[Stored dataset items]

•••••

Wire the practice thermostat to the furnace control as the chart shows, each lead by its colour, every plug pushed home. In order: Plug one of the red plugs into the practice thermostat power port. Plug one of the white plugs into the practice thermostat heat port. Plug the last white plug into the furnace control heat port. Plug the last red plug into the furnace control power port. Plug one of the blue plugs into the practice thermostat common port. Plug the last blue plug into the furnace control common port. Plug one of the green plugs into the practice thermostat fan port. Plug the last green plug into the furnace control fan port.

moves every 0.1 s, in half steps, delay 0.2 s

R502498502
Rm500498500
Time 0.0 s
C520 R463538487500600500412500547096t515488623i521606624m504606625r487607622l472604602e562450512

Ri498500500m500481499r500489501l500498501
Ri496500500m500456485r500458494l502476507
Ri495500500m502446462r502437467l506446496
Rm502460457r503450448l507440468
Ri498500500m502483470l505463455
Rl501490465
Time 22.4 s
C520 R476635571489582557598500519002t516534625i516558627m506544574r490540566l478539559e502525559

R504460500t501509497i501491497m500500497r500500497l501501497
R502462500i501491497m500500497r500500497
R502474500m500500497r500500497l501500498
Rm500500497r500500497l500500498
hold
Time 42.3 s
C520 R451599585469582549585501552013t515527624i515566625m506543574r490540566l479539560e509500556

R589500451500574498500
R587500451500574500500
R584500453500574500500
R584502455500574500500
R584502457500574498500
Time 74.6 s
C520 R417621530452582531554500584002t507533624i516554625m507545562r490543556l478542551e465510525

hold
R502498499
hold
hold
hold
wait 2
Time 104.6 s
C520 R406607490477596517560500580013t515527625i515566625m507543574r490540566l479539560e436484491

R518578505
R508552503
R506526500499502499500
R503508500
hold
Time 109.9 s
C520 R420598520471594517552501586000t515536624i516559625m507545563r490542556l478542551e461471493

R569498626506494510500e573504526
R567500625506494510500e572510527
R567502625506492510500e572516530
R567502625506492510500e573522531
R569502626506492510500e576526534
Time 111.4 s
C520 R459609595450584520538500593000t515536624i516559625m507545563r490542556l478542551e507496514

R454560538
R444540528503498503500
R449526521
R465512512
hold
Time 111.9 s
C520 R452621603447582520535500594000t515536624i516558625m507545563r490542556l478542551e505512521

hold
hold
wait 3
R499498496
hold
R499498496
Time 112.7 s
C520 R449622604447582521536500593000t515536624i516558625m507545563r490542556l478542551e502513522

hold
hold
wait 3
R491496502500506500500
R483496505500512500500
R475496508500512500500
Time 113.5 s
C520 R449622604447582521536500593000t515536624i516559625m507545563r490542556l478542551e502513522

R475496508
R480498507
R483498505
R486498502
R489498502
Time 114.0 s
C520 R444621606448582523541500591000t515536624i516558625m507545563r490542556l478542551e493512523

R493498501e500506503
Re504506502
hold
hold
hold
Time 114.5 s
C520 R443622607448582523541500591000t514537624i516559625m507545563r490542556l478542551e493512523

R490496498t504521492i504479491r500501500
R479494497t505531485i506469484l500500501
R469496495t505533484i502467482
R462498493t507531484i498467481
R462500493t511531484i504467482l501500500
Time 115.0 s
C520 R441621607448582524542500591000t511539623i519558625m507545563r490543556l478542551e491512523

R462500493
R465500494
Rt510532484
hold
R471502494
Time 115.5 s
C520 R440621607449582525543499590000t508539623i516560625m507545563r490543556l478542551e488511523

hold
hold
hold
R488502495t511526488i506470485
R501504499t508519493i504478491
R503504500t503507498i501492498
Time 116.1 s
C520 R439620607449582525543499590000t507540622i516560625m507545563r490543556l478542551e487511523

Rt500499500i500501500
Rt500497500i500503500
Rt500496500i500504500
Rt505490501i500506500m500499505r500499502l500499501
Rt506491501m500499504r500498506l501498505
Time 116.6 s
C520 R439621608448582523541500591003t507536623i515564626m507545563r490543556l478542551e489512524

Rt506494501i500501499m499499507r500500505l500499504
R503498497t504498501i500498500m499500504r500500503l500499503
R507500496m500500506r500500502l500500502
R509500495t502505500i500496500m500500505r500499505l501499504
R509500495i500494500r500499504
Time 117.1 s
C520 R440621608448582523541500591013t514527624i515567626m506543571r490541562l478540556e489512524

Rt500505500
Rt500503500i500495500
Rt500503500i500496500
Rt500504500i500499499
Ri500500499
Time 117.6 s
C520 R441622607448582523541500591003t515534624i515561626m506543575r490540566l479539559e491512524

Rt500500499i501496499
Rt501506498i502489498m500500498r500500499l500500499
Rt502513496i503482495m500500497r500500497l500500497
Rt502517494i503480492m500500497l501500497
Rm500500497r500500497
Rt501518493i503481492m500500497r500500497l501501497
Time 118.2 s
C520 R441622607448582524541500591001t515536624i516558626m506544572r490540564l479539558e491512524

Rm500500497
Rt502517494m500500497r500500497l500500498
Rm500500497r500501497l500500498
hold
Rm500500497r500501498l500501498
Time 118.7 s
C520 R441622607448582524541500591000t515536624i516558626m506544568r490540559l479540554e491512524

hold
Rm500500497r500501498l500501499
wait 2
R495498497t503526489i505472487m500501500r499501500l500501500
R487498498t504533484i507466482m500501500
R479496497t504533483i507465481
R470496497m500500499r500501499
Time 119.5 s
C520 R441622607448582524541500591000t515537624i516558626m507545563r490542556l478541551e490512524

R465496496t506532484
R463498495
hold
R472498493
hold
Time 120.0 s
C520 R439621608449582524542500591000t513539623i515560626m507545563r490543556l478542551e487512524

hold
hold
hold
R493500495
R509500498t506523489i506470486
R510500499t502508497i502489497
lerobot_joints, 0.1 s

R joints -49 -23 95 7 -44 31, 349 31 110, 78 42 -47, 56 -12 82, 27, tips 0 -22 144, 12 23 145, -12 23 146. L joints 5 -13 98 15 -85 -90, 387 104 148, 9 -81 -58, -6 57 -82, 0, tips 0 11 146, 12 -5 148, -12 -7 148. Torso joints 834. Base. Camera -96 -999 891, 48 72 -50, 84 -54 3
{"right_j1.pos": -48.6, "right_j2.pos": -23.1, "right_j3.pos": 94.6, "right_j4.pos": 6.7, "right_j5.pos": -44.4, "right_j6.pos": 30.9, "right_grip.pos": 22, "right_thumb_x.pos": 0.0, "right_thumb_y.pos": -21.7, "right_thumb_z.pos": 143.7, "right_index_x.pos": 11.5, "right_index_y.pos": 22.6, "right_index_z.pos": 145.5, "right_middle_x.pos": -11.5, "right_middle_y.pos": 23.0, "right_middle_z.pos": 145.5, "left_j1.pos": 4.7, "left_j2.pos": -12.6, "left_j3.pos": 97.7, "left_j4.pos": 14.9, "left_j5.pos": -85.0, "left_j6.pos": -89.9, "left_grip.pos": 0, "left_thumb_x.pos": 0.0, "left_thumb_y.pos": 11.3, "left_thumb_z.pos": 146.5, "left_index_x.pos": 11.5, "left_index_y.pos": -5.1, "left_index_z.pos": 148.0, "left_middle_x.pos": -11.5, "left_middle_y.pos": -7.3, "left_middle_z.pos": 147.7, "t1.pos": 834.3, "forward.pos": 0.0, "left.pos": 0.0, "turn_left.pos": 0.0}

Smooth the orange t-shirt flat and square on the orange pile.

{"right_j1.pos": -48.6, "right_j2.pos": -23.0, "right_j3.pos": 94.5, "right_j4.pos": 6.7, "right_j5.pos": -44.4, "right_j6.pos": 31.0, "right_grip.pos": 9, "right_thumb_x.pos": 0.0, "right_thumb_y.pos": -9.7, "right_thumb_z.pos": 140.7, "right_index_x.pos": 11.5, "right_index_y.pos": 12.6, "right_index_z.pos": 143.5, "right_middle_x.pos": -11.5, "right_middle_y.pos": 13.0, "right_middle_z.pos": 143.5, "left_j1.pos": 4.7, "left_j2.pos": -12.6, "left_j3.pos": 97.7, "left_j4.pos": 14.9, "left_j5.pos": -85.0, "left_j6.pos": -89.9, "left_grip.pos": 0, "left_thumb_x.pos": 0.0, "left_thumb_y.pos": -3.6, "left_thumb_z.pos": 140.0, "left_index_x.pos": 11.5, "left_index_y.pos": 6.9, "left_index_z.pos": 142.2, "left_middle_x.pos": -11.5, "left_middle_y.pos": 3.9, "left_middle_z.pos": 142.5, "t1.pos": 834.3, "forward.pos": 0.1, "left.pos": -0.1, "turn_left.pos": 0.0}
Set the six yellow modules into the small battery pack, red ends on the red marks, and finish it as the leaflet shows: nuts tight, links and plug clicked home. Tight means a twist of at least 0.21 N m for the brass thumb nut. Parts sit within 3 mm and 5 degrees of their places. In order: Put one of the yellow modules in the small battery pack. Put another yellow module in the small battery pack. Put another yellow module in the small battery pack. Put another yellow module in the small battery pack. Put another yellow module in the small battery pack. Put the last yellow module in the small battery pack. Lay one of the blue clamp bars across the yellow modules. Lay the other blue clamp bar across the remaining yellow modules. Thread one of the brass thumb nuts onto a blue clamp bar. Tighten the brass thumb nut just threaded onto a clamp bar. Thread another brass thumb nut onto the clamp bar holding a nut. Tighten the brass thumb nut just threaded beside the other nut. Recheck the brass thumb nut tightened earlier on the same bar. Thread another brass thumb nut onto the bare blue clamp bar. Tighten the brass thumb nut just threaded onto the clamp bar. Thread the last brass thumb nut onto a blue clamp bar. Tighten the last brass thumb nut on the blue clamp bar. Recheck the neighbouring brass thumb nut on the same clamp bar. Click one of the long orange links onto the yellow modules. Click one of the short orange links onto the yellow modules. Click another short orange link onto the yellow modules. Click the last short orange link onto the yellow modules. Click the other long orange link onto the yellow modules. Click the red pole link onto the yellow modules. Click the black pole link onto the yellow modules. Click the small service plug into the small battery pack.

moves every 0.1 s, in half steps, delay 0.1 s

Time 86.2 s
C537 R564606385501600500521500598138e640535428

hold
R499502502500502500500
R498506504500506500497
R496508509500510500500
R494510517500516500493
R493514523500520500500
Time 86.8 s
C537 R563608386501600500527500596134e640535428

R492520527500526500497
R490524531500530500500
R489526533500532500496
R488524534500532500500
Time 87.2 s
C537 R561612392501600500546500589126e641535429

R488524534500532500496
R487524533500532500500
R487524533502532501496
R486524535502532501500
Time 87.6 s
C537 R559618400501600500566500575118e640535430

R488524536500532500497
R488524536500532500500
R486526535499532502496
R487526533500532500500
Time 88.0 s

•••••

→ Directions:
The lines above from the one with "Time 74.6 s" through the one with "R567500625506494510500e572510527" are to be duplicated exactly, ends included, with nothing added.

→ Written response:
Time 74.6 s
C520 R417621530452582531554500584002t507533624i516554625m507545562r490543556l478542551e465510525

hold
R502498499
hold
hold
hold
wait 2
Time 104.6 s
C520 R406607490477596517560500580013t515527625i515566625m507543574r490540566l479539560e436484491

R518578505
R508552503
R506526500499502499500
R503508500
hold
Time 109.9 s
C520 R420598520471594517552501586000t515536624i516559625m507545563r490542556l478542551e461471493

R569498626506494510500e573504526
R567500625506494510500e572510527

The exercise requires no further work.